“Tarih Yalan Söylemez”
Estonya Ulusal Posta İdaresi 14 Haziran 2007’de sağda görülen hatıra pulunu çıkardı. Pul şu ilanla piyasaya sürüldü: “Bu hatıra pulu, Stalin’in yaptığı soykırımın Estonyalı kurbanları anısına çıkarılmıştır.” 1941 ile 1951 yılları arasında, on binlerce Estonyalı yerinden yurdundan edildi.
“TARİH yalan söylemez.” Bu Estonya’da iyi bilinen bir sözdür, başka kültürlerde de buna benzer sözler vardır. Bunların hepsi de şu gerçeğe dikkat çeker: Geçmişi değiştiremeyiz fakat ondan ders alabiliriz.

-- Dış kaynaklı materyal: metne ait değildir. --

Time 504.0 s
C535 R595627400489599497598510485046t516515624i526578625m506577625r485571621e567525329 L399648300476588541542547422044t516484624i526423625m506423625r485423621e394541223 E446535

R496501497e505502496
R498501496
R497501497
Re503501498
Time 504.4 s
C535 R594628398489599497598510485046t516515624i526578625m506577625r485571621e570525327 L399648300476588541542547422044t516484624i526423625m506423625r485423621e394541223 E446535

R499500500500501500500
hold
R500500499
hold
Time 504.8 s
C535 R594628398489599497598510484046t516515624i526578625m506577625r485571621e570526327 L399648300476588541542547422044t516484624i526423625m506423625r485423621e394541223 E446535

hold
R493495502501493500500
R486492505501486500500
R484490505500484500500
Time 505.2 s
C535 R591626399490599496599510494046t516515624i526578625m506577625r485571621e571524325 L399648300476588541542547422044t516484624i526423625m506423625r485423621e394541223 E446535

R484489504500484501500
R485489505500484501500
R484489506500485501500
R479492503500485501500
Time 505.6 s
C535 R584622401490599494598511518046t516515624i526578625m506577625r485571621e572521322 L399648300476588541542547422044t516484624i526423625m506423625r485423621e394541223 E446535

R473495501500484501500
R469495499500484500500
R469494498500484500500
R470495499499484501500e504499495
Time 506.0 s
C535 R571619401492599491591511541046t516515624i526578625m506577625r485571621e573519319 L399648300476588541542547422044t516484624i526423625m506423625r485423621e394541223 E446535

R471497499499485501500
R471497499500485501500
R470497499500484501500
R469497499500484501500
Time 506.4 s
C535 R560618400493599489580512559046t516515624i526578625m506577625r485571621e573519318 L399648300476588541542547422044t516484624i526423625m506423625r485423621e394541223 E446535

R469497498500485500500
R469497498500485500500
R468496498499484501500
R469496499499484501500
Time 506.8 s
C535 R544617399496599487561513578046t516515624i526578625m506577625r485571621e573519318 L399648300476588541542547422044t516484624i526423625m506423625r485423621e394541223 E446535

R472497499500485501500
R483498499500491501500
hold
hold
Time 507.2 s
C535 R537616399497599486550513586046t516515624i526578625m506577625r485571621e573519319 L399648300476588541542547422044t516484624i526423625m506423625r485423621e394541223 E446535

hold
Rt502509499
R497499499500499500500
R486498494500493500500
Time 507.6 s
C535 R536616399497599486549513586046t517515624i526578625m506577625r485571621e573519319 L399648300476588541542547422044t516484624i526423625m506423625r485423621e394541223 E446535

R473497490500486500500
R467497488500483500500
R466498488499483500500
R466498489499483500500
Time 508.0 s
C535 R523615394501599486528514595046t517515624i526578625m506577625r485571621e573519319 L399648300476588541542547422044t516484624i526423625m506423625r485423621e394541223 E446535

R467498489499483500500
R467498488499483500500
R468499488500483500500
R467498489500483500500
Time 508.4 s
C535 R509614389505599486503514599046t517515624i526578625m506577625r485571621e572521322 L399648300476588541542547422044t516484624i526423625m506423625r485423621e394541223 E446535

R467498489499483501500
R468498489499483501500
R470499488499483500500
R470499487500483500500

Hikmetiyle ünlü Kral Süleyman şöyle demişti: “Bunların hepsini gördüm, güneş altında yapılan her işe kafa yordum; insanın insana egemen olması hep insanın zararına olmuştur” (Vaiz 8:9).
Yıllar önce Estonya’da ve Doğu Avrupa’nın başka pek çok yerinde yaşananlar, Kutsal Kitaptaki bu sözlerin ne kadar doğru olduğuna bir kanıttır. İnsan yönetimleri sayısız masum insanı çalışma kamplarına mahkûm ederek ya da bir daha geri dönmemek üzere çok uzak yerlere sürgün ederek onlara büyük acılar çektirdi.
Estonyalı tarihçilere göre, 1941’le 1951 yılları arasında bu küçük ülkeden 46.000’i aşkın sivil sınır dışı edildi. Çoğu, siyasi bağlantıları nedeniyle bu cezaya çarptırıldı, bazılarıysa milliyetleri ya da sosyal konumları nedeniyle. Ancak Yehova’nın Şahitlerinin sınır dışı edilmesinin nedeni dinsel inançlarıydı.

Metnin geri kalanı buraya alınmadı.